Dans le cadre de la mise en œuvre de cette approche plus efficace, le secrétaire général de l'OTAN a nommé un représentant spécial pour le voisinage sud, qui sert de point focal de l'organisation pour cette région. Il a affirmé que cette nomination « renforcerait notre dialogue, notre influence, notre visibilité ainsi que nos moyens de coopération existants, tels que l'Initiative pour le renforcement des capacités de défense, le Pôle pour le Sud et le Centre régional OTAN-Initiative de coopération d'Istanbul au Koweït ». Pour cette fin, l'OTAN a ouvert un bureau à Amman et élargi le champ de sa coopération avec les institutions de sécurité irakiennes, en s'appuyant sur les efforts de sa mission en Irak.
L'Initiative de coopération d'Istanbul a été lancée en 2004 lors du sommet de l'OTAN dans la ville turque, d'où son nom, afin de « promouvoir la coopération en matière de sécurité sur une base bilatérale entre l'OTAN et les pays partenaires dans la région du Moyen-Orient élargi ». En 2017, l'organisation a établi un centre régional au Koweït afin de coordonner les activités de l'Initiative de coopération d'Istanbul, notamment la formation, le renforcement des capacités, la planification et la budgétisation de la défense, la lutte contre le terrorisme et la prévention de la prolifération des armes de destruction massive.
Quatre États membres du Conseil de coopération du Golfe ont rejoint l'initiative, tandis que d'autres participent à certaines de ses activités sans y adhérer.
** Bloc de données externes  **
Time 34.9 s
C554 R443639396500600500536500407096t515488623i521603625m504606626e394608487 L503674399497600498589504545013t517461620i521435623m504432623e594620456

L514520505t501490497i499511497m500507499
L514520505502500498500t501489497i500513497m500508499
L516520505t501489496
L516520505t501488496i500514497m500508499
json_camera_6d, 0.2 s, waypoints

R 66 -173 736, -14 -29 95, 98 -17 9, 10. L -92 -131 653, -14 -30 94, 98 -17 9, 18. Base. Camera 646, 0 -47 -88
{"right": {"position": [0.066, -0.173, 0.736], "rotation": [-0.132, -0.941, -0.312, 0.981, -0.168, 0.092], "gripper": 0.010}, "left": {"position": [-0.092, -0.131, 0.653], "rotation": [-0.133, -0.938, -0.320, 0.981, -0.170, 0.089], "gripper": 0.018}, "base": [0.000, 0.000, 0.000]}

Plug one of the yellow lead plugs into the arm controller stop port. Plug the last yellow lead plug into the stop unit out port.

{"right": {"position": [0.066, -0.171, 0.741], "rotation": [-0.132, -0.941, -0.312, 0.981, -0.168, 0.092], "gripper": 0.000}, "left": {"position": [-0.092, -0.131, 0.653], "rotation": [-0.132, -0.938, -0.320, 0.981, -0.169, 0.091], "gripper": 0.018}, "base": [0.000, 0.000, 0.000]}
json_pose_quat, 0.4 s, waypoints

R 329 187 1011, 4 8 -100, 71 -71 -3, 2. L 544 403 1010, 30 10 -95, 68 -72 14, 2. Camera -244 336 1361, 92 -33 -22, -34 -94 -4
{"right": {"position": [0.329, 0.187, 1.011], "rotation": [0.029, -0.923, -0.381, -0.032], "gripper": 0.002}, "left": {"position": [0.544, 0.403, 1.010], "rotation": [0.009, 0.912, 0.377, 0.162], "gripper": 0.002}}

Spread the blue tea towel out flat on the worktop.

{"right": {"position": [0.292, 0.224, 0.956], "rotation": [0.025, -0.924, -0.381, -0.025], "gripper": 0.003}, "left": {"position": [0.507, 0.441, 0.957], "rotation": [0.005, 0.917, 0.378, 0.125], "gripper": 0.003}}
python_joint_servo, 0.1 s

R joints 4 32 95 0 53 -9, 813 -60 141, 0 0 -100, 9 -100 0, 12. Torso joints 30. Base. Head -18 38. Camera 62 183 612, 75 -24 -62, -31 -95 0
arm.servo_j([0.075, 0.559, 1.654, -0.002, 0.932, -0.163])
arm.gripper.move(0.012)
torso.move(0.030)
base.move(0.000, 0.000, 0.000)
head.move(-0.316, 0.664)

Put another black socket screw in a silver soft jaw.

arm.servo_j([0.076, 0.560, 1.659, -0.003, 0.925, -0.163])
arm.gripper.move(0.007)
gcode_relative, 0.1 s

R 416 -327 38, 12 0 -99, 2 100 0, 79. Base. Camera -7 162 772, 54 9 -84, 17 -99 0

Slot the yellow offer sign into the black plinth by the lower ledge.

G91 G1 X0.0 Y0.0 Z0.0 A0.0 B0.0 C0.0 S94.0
Malgré son nom, la Turquie n'est pas membre de l'Initiative de coopération d'Istanbul.
La plupart des pays du monde ont salué le nouveau gouvernement syrien, qui semble déterminé à rétablir la paix et la sécurité internes, tout en jouant un rôle positif à l'échelle régionale. Il s'efforce de restaurer l'État de droit dans la majeure partie du pays et de démanteler les groupes armés illégaux ou de les intégrer dans des forces de sécurité officielles dotées de contrôles et de chaînes de commandement transparents. Par ailleurs, il a intensifié la répression du trafic de drogue, de la contrebande d'armes et d'autres activités illicites, courantes sous le précédent régime d'al-Assad.
Toutefois, la nouvelle autorité à Damas fait face à des défis considérables auxquels l'OTAN pourrait apporter son soutien, en commençant par le rétablissement de l'autorité gouvernementale sur l'ensemble du territoire syrien. Le défi dans le nord-est du pays est complexifié par la présence des forces turques et américaines, qui soutiennent les camps opposés dans cette région. Leur remplacement par une force neutre, telle que l'OTAN, devrait être accepté par la Turquie et les États-Unis, tous deux membres clés de l'alliance.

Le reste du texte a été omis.